The outcomes of this approach are similar to the Monte Carlo based consensus motif identification algorithm outlined above. The set of sequences generated following this protocol can be used to rationally design the interface between the chaperone and substrate, such that a target peptide can be engineered to be a substrate for a specific chaperone.

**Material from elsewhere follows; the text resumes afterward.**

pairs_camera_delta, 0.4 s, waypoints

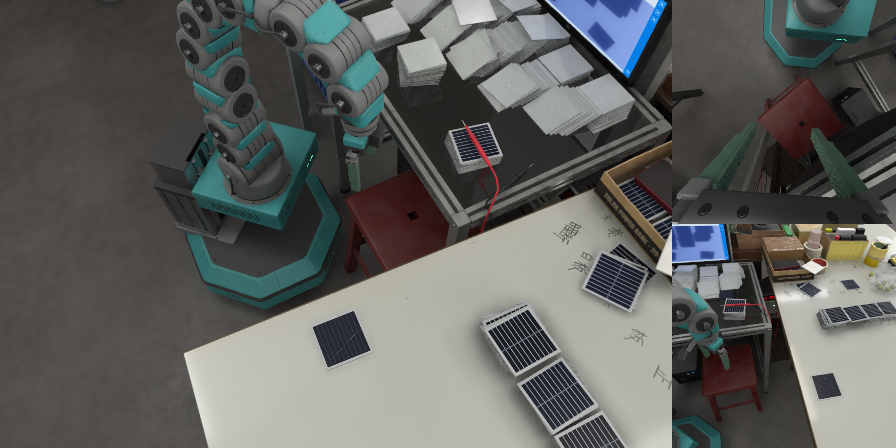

2.7 Case study: Substrate recognition by the yeast chaperone Ydj1p
Ydj1p (Yeast DnaJ 1) is the yeast homolog of
E. Coli DnaJ and a representative member of the 40 kDa heat shock proteins (Hsp40s). These proteins are essential for normal cell growth and the survival of yeast from heat stress, and are involved in protein translocation across the membrane as well as protein folding and degradation (
57). Ydj1p has been shown to influence the assembly-state of endogenous yeast prions, and it influences the aggregation of fragments of huntingtin in yeast models (
58,
59). The structure of this protein with a co-crystallized 7-residue peptide substrate (GWLYEIS) in its C-terminal peptide-binding domain (PDB: 1NLT) clearly indicates that the substrate binds to the chaperone via beta-strand extension on the surface of the protein (
30). Our goal in this study was to identify peptides that potentially bind Ydj1 with affinities comparable to the co-crystallized peptide. We applied the fixed backbone redesign protocol described above in order to identify a consensus sequence from the computationally designed peptide library, which had energetically favorable substrates for Ydj1. We systematically mutated each position on the peptide to all possible amino acids, and estimated the change in stability upon mutation. This process is analogous to the generation of a random peptide library, often performed in phage display screening. We then compared the binding affinity of each designed peptide to that of the peptide co-crystallized with Ydj1 (referred to as wild type peptide). We isolated a set of ~2500 peptides featuring a binding affinity of >75% of that of the wild type peptide. We computed the propensity of each amino acid to appear in a given position on the peptide obtained from the computationally generated peptide library, and arrived at a consensus sequence (GX[LMQ]{P}X{P}{CIMPVW}, where [XY] denotes either X or Y and {XY} denotes neither X nor Y) that acts as a sufficient condition for recognition by Ydj1 (
31). We experimentally verified that the computationally generated consensus sequence is in good agreement with the trend observed by phage display screening (
31,
45). We therefore demonstrated that our peptide redesign methodology could be generally applied to computationally mimic phage display screening for the identification of potential binding motifs recognized by chaperones.
We conducted a yeast proteome-wide screen for peptides satisfying the identified consensus motif. Interestingly, the hits obtained from our proteome screen include proteins that are either known substrates of Ydj1 (e.g. prions) or other chaperones with which Ydj1 has been shown to interact (e.g. Hsp70, Hsp90), along with other uncharacterized proteins. These results indicate that our methodology can be applied to identify potential new candidate substrates for a given chaperone. We acknowledge that these observations require further experimental verification to validate our claim.